When something goes wrong (perhaps a REST endpoint you rely on goes down, or an integration starts taking five minutes when you expect it to take five seconds) your incident response team should be alerted right away. It should never be the case that customers are calling you to inform you that your integrations are down. Your team should be able to proactively, or at least quickly reactively, respond to issues with your integrations.

With properly configured monitoring and alerting you can put your mind at ease - no news is good news!

Prismatic alert monitors are configurable.

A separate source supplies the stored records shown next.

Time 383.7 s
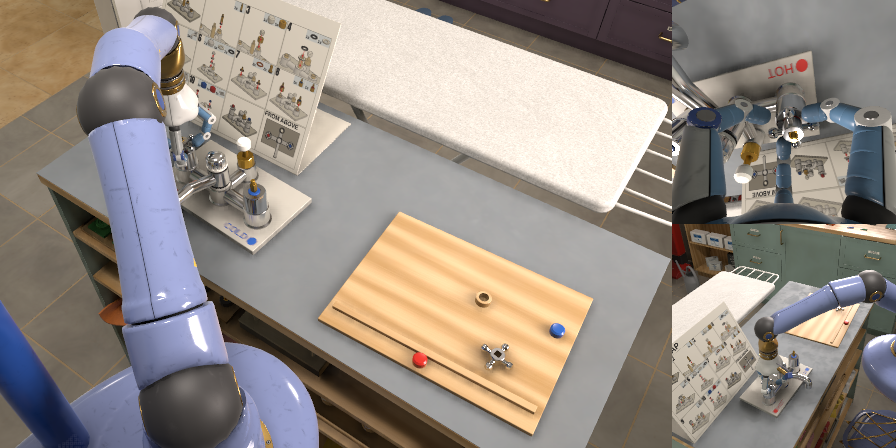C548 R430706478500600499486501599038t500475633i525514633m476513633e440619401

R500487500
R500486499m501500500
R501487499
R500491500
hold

You can choose from a variety of alert triggers, including triggering on elevated log levels, long execution times, failed executions, etc., and you can notify your integration team via email and SMS, or via Slack, Pager Duty, OpsGenie, or any other notification system you choose by using webhooks.

Terminology

  • An alert group is a set of users to notify (by email or SMS) and webhooks to invoke when when an instance does something noteworthy or unexpected, like failing to run to completion.
  • An alert trigger is a noteworthy or unexpected event that causes an alert monitor to fire. An alert trigger may fire if an instance takes longer than expected or logs error or warning messages unexpectedly. You can also trigger on positive things, like successful instance runs or when you set an instance to enabled. A full list of alert triggers are here.
  • An alert monitor is a combination of an alert group and some alert triggers, and is configured for an instance. You add an alert monitor to an instance, specify when the monitor should be triggered, and which alert groups should be notified in the event of a trigger.
  • An alert event is created when an alert trigger causes an alert monitor to fire. For example, one alert event might notify the DevOps team at 07:30 AM that an instance failed to run. If the instance is scheduled to run every 15 minutes, another event would be created 15 minutes later if the issue hadn't been resolved.